Con los cercanos y los lejanos de la Iglesia mantuvo abiertas las puertas de la amistad y del diálogo. Y una virtud resaltante, su trato constante con el clero y las generaciones que se forman en los seminarios y en los distintos movimientos de apostolado.

 

Todo ello a la luz del Evangelio, como dijo en la homilía de su toma de posesión como arzobispo: “Sí Señor, recibo una Iglesia en crecimiento, donde muchas de las familias carabobeñas han sabido trasmitir a lo largo de los siglos la fe cristiana inspirada en los valores y principios del Evangelio”.

 

Su amor a la Iglesia y fidelidad al Papa fueron norte de su vida. Tuvo conciencia de la herencia que recibió de sus inmediatos predecesores, Mons. Luis Eduardo Henríquez, su maestro y mentor, y el Cardenal Jorge Urosa con quien compartió responsabilidades ministeriales. Las mejores intuiciones y realizaciones de ellos, encontraron en él un seguidor para multiplicar los frutos acumulados.

 

La sombra protectora de María Santísima, bajo la advocación de Nuestra Señora del Socorro, fue para él motor de muchas iniciativas. Predicaba en sus fiestas con pasión y ternura. Fue su ilusión presidir la reciente fiesta de la Patrona en la que quería ofrecer también el fruto del año centenario de la creación de la diócesis valentina. Me lo manifestó desde tiempo atrás y en la cercanía de la fiesta, me pidió que lo acompañara por si no podía presidirla. Así fue. Varios de los obispos presentes nos dirigimos luego de la hermosa celebración en el Forum a visitarlo en la clínica. Con aplomo y plena conciencia me manifestó la intensidad de los dolores y el no ver el futuro con la esperanza que tenía antes. Todo ello con sencillez y un estar en las manos de Dios.

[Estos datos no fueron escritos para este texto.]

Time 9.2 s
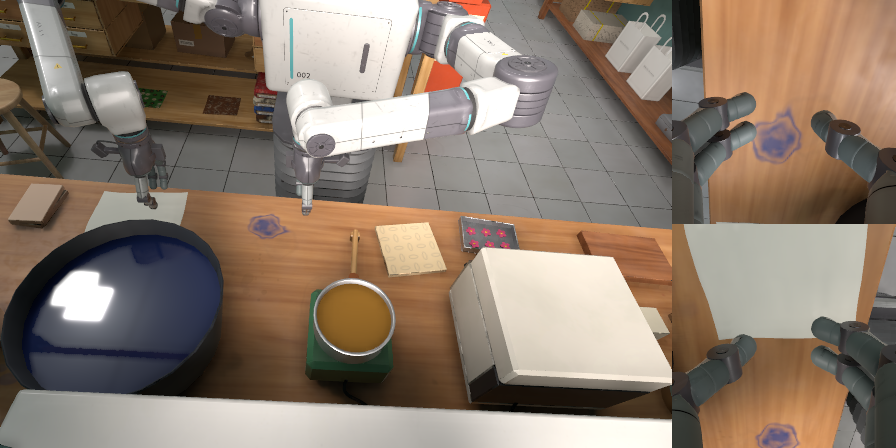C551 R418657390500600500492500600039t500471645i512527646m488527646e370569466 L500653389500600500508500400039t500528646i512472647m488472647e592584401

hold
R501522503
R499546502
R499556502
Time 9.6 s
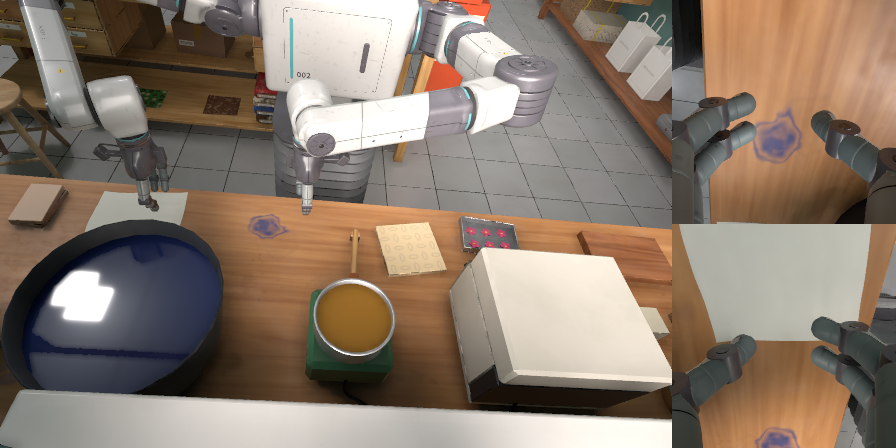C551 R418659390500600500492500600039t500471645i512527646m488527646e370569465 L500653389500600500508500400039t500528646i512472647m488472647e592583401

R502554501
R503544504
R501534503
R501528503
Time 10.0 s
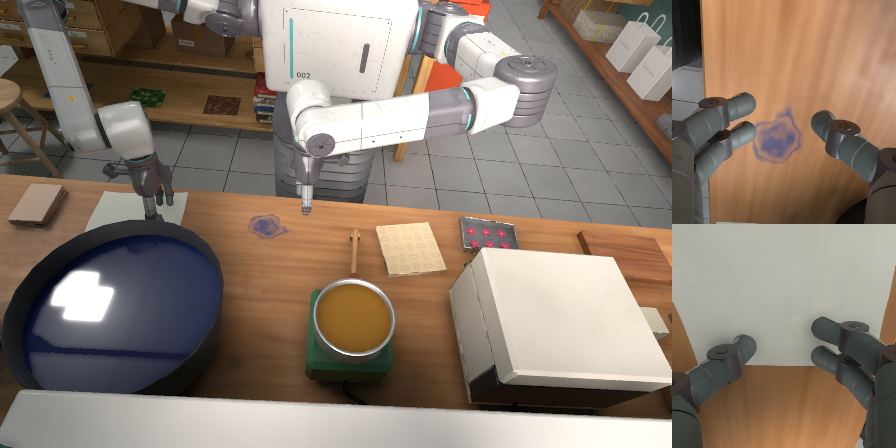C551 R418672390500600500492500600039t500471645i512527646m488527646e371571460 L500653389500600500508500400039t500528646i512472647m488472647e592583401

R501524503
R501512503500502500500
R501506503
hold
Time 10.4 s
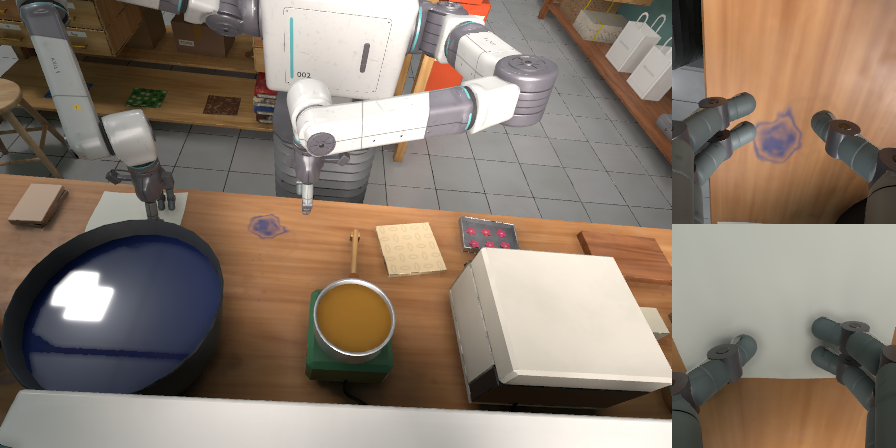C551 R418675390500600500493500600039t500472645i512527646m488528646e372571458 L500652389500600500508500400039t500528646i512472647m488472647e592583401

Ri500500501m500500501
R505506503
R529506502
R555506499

Sus palabras finales para conmigo las recibí como una despedida, con lágrimas contenidas.

 

No me queda, en lo personal, sino agradecer su testimonio y ejemplo de fe confiada. La Virgen Santísima lo premió llevándolo a la casa del Padre en su fiesta de la Presentación para presentarlo como ofrenda agradable a la Santísima Trinidad.

 

La lectura de las bienaventuranzas del evangelio de San Mateo son el mejor colofón de esta celebración exequial en la que unimos al pan y el vino, sus despojos mortales y la seguridad de la oración de todos los aquí presentes. Que la estela de su vida permanezca entre nosotros como ejemplo a seguir. Al final de las bienaventuranzas que hizo suyas, hacemos nuestra la alegría y el contento porque el premio será grande en los cielos para la eternidad como confesamos en el Credo. Amén.